Известно, что коронавирусы между собой активно рекомбинируют — обмениваются генетическим материалом, и различные геномные субрегионы вируса могут иметь разных предков. Задача ученых заключалась в том, чтобы выявить те области вируса, которые не подвергались рекомбинации и которые можно использовать для реконструкции его эволюции.
В статье сообщается, что наиболее близким к SARS-CoV-2 оказался вирус летучей мыши RaTG13. Совпадения составляют 96 процентов генома, но есть и различия. Полученные авторами данные указывают на то, что линия, породившая SARS-CoV-2, могла циркулировать у летучих мышей в течение нескольких десятилетий. Сходный коронавирус Pangolin-2019 выявили также у панголинов из китайской провинции
Гуандун, поэтому авторы рассматривали и этот вариант.
Результаты предполагают, что RaTG13 и SARS-CoV-2 имеют общую наследственную линию, генетически отличную на 95 процентов от родственных сарбековирусов летучих мышей, обнаруженных в 1948, 1969 и 1982 годах.
При этом рецепторсвязывающий домен (RBD) белка-шипа вируса, который позволяет ему использовать человеческий рецептор ACE2 для проникновения в клетки, генетически более похоже на вирус панголина, и авторы не обнаружили признаков рекомбинации между линией, ведущей к SARS-CoV-2 и другим известным сарбековирусам.

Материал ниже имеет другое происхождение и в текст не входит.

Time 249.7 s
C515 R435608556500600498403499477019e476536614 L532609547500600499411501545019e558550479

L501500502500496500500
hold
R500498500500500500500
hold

Основываясь на этом открытии, ученые предполагают, что этот белок и его RBD являются наследственным признаком линии, ведущей к SARS-CoV-2, RaTG13 и Pangolin-2019, следовательно, все эти вирусы имели общего предка.
Несмотря на это, авторы утверждают, что панголины вряд ли были промежуточным хозяином вируса и вряд ли играли существенную роль при передаче его человеку. Наследственное положение адаптированных к человеку контактов RBD коронавируса SARS-CoV-2 указывают на то, что эта адаптация, скорее всего, проходила у летучих мышей, но для однозначного заключения, считают ученые, нужны дополнительные исследования, базирующиеся на более широкой выборке.

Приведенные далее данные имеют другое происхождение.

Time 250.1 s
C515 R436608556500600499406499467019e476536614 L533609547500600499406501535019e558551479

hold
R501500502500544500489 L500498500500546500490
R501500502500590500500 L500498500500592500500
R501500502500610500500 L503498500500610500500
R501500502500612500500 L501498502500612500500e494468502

Авторы отмечаю, что существующее разнообразие и динамический процесс рекомбинации среди клонов сарбековирусов летучих мышей демонстрируют, насколько трудно однозначно идентифицировать зоонозные вирусы, способные вызвать значительные вспышки среди людей, до их появления, и подчеркивают необходимость создания систем наблюдения за вирусами в реальном времени. Это позволит вовремя обнаруживать новые патогены, вызывающие болезни человека, и классифицировать их, считают ученые.